Rick Santorum, one of Romney's likely rivals, released a statement immediately following the speech deeming the Massachusetts health care law "the precursor to national socialized medicine."

"Both Romneycare and Obamacare infringe upon individual freedom and exponentially increase the government's healthcare cost burden," he said. "Romneycare has, in fact, not made healthcare better or saved costs in Massachusetts. It's done just the opposite. This is not a failure of execution, but a lack of foresight on Governor Romney's part to understand the implications of his policy proposals. We need leaders who believe in the American people again, not the power of government to solve our problems."
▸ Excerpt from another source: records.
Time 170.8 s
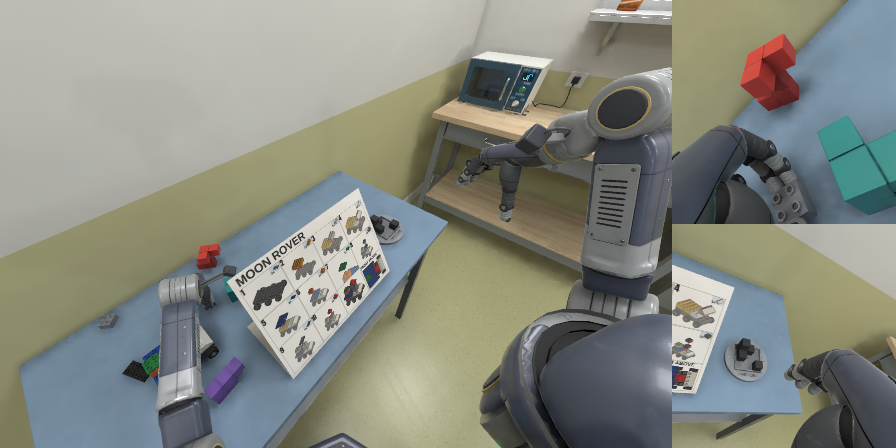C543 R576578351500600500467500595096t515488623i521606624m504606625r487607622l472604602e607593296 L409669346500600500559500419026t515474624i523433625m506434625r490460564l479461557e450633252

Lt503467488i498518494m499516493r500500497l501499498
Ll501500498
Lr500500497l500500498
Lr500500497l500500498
During a question and answer period following Romney's address, he said the Massachusetts law "wasn't perfect," adding that there were "a number of things" the state could have done differently. But he said he was proud that he signed a law that helped get residents insured and was in the interest of the people of Massachusetts.

In advance of the speech, which the Romney campaign billed as major, the conservative Wall Street Journal editorial page hammered the Massachusetts Republican on the issue, writing: "Mr. Romney now claims ObamaCare should be repealed, but his failure to explain his own role or admit any errors suggests serious flaws both in his candidacy and as a potential President."

Those on the left, meanwhile, pointed to Romney's past statements seemingly in support of a federal mandate, including a 1994 statement that he would back a federal bill that included a mandate. In 2007, Romney said that once states try out their own plans, "we'll end up with a nation that's taken a mandate approach."

The individual mandate is at the center of conservative Constitutional challenges to the health care law.